In Re Pierson

447 B.R. 840, 65 Collier Bankr. Cas. 2d 1231, 2011 Bankr. LEXIS 1291, 2011 WL 1500362
CourtUnited States Bankruptcy Court, N.D. Ohio
DecidedMarch 25, 2011
Docket19-30384
StatusPublished
Cited by1 cases

This text of 447 B.R. 840 (In Re Pierson) is published on Counsel Stack Legal Research, covering United States Bankruptcy Court, N.D. Ohio primary law. Counsel Stack provides free access to over 12 million legal documents including statutes, case law, regulations, and constitutions.

Bluebook
In Re Pierson, 447 B.R. 840, 65 Collier Bankr. Cas. 2d 1231, 2011 Bankr.

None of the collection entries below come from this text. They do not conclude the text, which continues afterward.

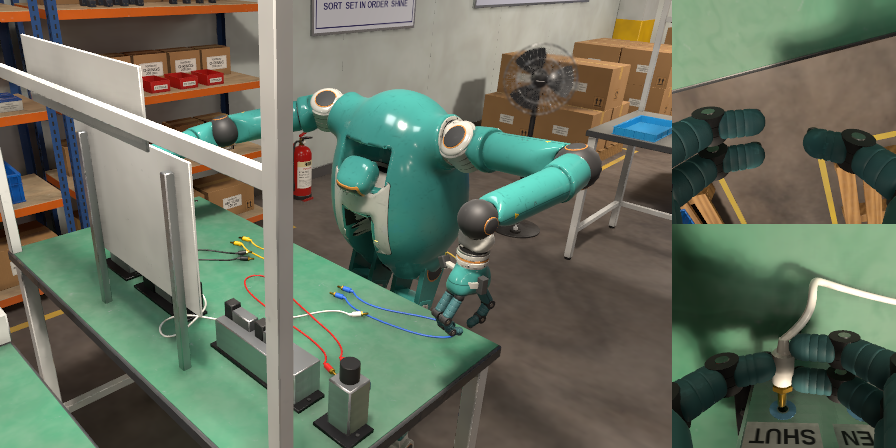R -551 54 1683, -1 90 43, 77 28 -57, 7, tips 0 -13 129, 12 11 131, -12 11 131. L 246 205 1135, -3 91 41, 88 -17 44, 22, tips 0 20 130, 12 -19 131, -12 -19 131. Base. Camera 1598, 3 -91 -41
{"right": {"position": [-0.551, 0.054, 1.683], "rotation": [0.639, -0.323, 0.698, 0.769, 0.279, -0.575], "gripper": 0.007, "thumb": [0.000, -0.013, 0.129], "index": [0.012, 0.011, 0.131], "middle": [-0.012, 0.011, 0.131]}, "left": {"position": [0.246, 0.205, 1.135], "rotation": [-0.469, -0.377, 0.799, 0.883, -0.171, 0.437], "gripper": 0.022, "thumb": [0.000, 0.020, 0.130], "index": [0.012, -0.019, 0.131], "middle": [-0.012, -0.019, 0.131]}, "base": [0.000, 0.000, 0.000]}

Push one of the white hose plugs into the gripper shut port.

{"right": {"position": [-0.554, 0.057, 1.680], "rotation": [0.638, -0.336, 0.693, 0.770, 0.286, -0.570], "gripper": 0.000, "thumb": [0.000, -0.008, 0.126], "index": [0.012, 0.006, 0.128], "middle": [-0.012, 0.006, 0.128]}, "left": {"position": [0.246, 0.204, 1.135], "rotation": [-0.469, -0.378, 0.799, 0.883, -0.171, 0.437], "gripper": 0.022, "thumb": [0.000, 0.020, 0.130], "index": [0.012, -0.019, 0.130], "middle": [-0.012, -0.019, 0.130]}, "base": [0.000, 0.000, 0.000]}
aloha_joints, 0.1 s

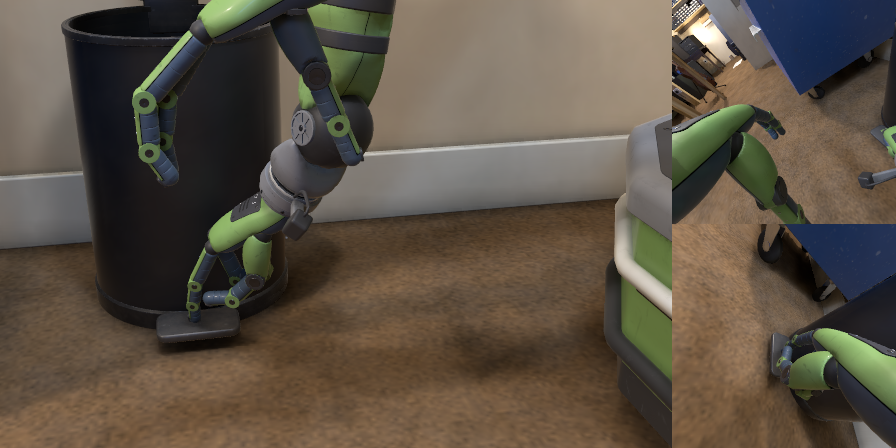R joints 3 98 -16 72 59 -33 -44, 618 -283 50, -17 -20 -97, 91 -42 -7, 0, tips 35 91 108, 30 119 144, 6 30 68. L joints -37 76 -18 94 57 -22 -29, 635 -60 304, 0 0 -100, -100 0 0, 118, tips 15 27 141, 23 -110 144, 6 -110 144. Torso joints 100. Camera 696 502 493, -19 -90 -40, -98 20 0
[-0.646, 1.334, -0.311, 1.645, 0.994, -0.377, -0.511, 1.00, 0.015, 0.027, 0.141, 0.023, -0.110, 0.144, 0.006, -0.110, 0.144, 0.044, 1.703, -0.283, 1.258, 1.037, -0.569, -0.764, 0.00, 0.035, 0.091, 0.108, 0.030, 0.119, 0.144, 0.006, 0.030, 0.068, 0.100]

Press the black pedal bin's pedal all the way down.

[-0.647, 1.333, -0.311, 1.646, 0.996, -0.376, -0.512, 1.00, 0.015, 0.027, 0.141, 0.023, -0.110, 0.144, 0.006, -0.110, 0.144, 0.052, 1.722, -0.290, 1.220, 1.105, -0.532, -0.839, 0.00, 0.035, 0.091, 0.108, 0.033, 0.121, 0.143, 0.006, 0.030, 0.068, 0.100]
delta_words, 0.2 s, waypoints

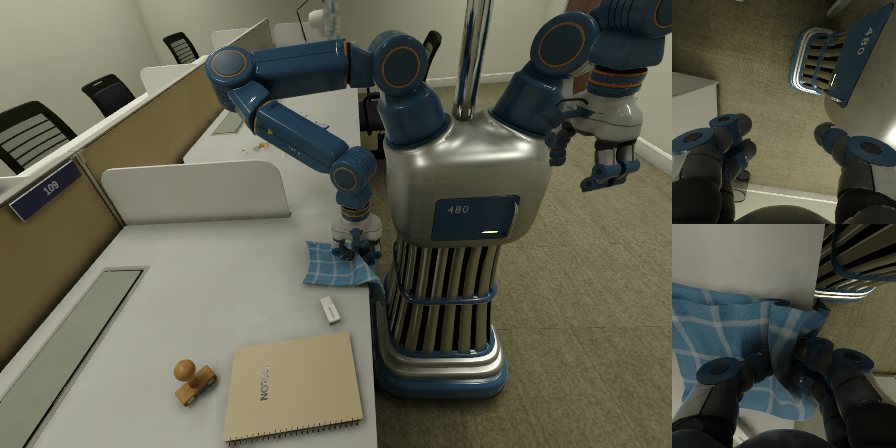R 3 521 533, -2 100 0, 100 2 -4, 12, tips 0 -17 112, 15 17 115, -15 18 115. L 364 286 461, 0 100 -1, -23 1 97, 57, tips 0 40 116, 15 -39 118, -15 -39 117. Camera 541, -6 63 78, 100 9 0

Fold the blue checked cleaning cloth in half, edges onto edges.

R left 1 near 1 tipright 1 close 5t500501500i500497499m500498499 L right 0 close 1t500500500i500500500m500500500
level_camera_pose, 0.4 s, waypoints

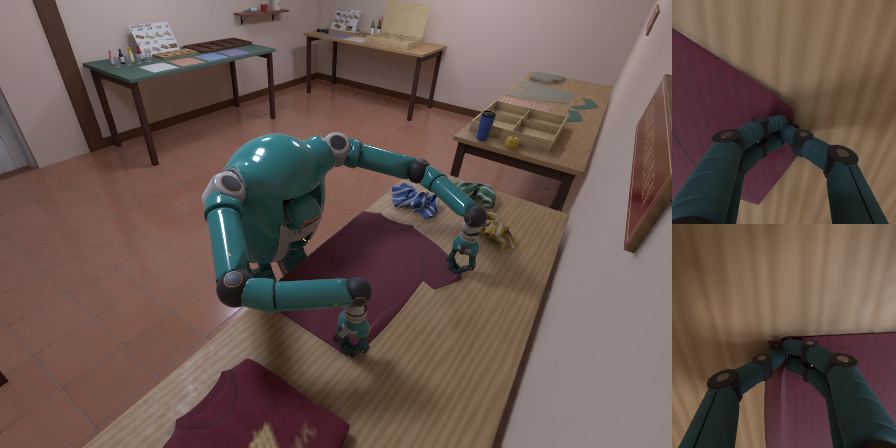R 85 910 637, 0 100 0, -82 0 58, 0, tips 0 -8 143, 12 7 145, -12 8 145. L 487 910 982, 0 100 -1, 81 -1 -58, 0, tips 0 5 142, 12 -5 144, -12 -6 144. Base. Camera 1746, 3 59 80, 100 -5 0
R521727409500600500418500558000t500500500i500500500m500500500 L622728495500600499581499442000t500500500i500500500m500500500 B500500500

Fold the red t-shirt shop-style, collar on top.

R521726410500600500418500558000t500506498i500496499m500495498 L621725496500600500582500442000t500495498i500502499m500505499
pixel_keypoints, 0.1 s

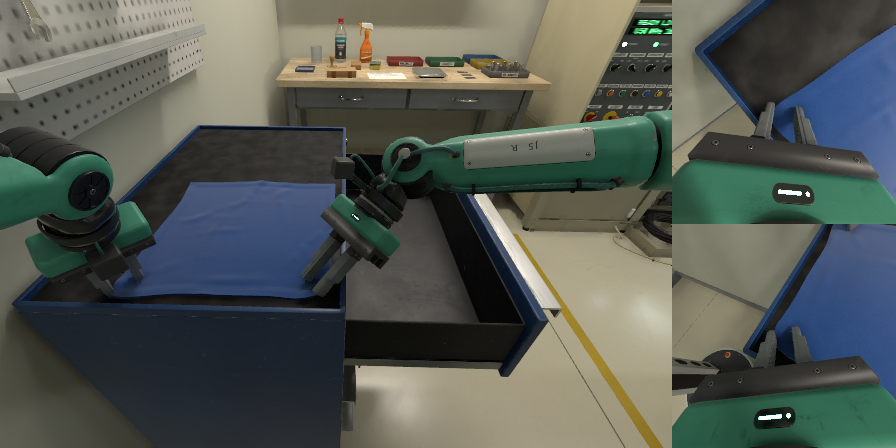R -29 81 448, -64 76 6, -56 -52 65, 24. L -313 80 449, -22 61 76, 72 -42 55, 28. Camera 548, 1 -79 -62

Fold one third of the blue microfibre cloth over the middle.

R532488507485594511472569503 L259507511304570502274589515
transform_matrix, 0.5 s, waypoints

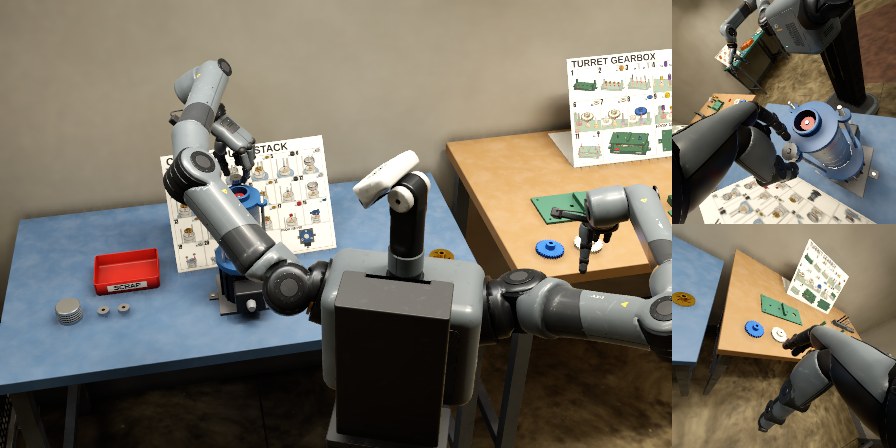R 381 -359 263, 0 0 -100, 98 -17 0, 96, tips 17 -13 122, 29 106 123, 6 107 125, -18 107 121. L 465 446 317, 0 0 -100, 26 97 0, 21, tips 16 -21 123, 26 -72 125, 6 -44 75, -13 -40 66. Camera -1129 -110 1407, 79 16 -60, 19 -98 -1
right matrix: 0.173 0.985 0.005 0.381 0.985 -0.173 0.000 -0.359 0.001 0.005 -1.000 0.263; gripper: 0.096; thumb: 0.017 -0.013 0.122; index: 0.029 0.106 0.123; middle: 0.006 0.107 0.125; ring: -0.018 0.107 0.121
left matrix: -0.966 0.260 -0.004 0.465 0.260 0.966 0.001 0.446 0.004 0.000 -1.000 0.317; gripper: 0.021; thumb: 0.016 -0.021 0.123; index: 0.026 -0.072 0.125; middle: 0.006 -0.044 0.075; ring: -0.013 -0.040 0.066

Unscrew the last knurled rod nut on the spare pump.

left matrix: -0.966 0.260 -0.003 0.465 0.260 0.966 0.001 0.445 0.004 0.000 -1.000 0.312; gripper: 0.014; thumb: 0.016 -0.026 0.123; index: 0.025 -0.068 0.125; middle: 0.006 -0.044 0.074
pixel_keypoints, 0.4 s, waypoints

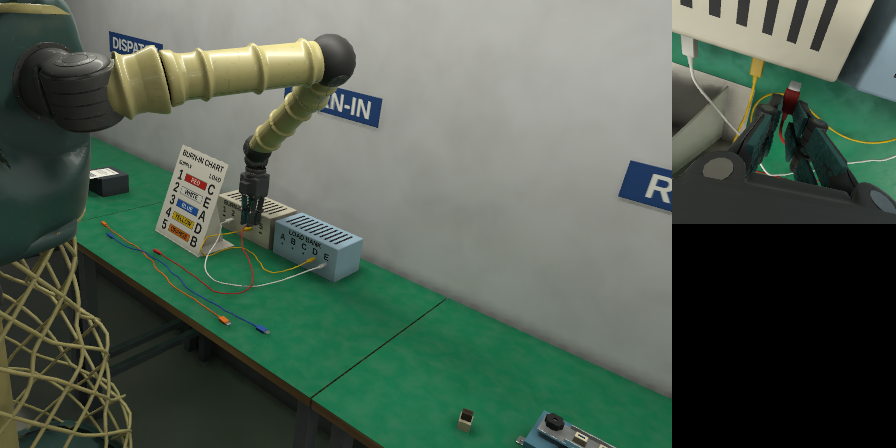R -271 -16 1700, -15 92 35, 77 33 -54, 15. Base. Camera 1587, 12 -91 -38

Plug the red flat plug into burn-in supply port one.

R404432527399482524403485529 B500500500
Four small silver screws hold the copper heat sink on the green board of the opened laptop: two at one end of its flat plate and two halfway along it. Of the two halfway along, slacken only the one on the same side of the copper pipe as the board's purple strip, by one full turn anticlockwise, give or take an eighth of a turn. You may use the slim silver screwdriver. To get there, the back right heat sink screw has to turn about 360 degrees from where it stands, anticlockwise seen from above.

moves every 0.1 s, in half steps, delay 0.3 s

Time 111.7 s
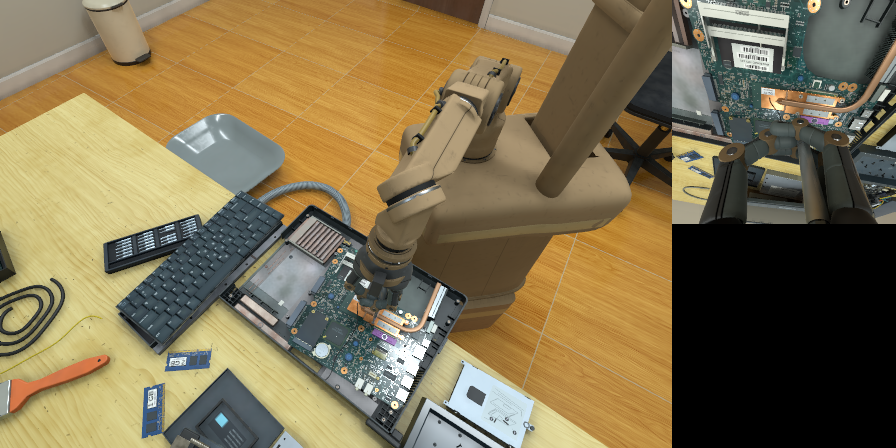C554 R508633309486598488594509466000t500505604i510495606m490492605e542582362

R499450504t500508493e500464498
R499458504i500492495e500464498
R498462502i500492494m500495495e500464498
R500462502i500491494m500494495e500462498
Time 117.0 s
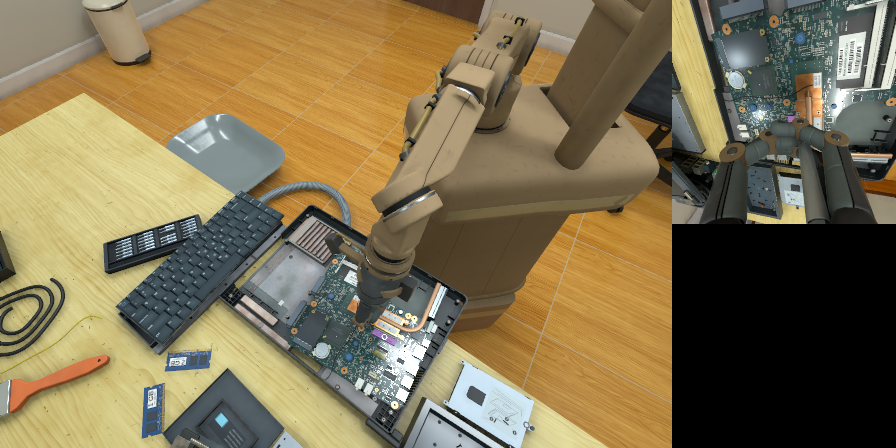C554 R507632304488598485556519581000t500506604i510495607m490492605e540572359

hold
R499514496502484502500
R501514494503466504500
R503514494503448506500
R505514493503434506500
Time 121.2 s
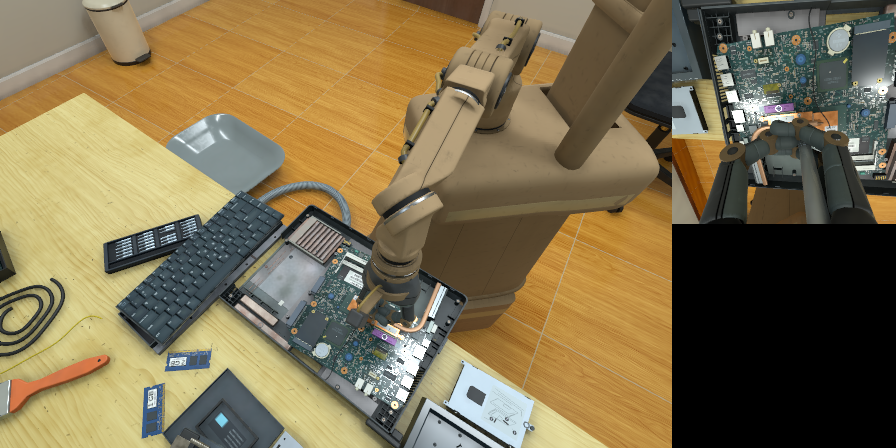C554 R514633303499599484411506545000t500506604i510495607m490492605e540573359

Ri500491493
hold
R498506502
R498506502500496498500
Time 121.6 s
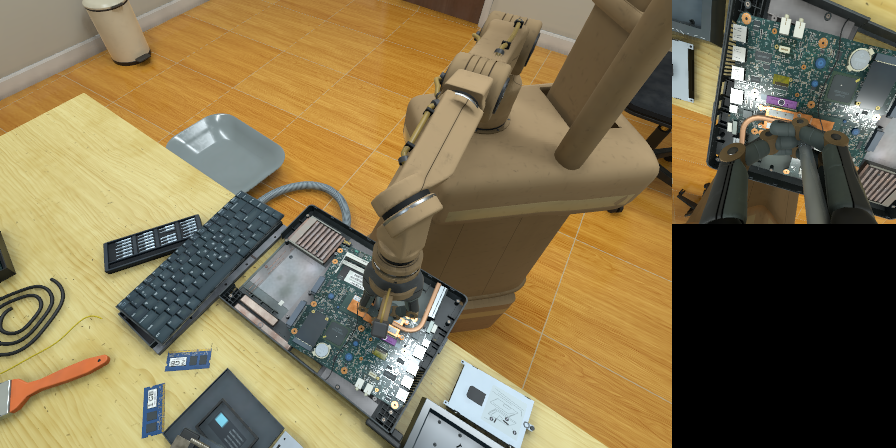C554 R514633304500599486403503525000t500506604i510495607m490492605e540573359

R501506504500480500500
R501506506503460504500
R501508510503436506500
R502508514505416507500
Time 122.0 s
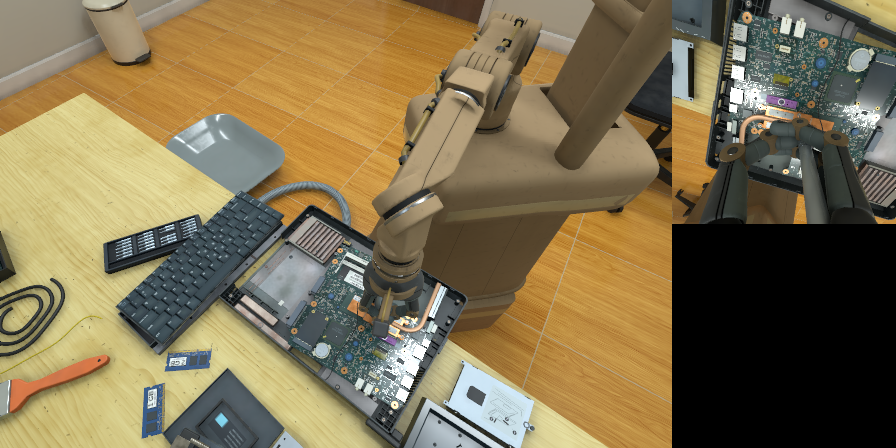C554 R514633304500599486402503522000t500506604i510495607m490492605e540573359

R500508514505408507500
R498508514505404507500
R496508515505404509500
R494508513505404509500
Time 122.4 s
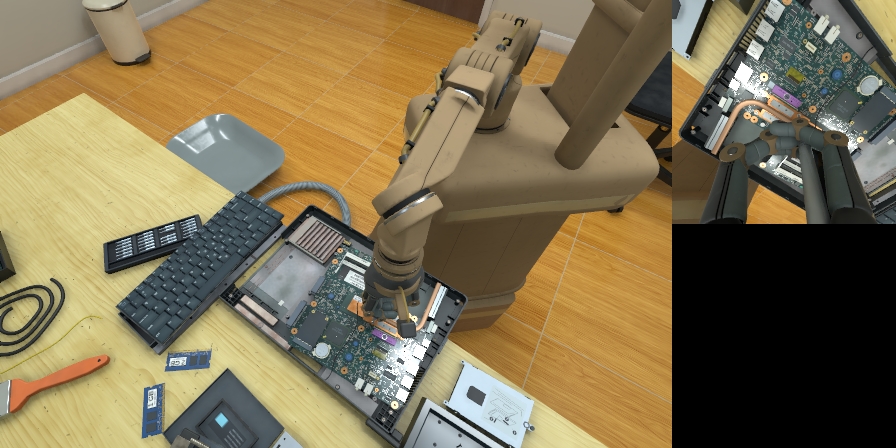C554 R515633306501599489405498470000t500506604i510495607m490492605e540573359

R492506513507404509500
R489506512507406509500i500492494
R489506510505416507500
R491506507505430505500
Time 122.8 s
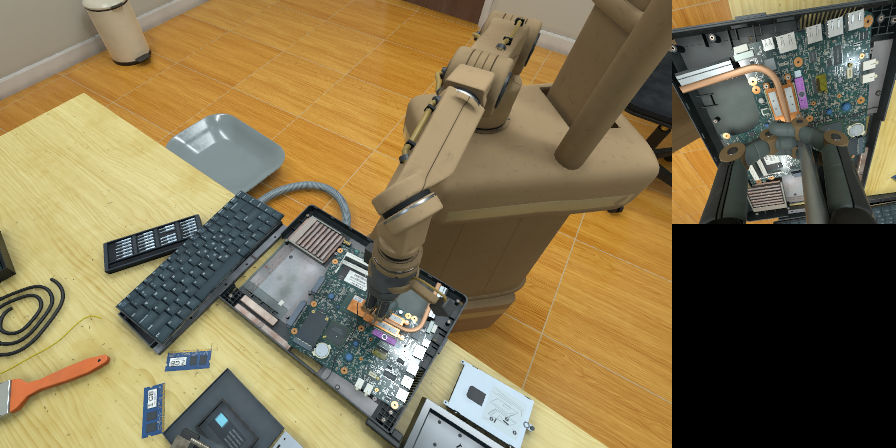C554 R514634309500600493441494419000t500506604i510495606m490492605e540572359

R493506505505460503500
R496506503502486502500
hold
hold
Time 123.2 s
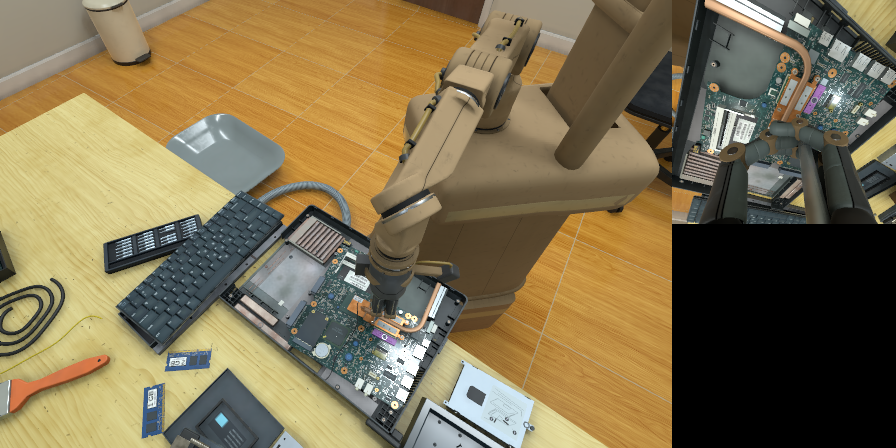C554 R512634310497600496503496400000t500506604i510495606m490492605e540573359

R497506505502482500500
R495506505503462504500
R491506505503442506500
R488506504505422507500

LEXIS 1291, 2011 WL 1500362 (Ohio 2011).

Opinion

DECISION AND ORDER

RICHARD L. SPEER, Bankruptcy Judge.

This cause comes before the Court after an Evidentiary Hearing on the Debtors’ Objection to the Claim of Structured Investments Company, Claim No. 28. At the conclusion of the Hearing, the Court took the matter under advisement so as to afford the opportunity to further consider the evidence and arguments presented by the Parties. The Court has now had this opportunity, and for the reasons now explained, finds that the Debtors’ Objection is Overruled as provided herein.

*844 FACTS

The Debtor, Stephen Pierson, is entitled to receive a military pension for the remainder of his life. The pension benefits are received on a monthly basis. In the year 2000, the Debtor answered an advertisement placed by the Claimant, Structured Investments Company, LLC. In the advertisement, Structured Investments offered individuals, such as Mr. Pierson, the opportunity to exchange their military pension benefits for a lump-sum payment.

On November 24, 2000, Mr. Pierson and Structured Investments executed an agreement, entitled “Annuity Utilization Agreement.” In this Agreement it was set forth, in bold, that “This contract is not a loan.” It was also provided that the law of California would govern all aspects of the Parties’ Agreement.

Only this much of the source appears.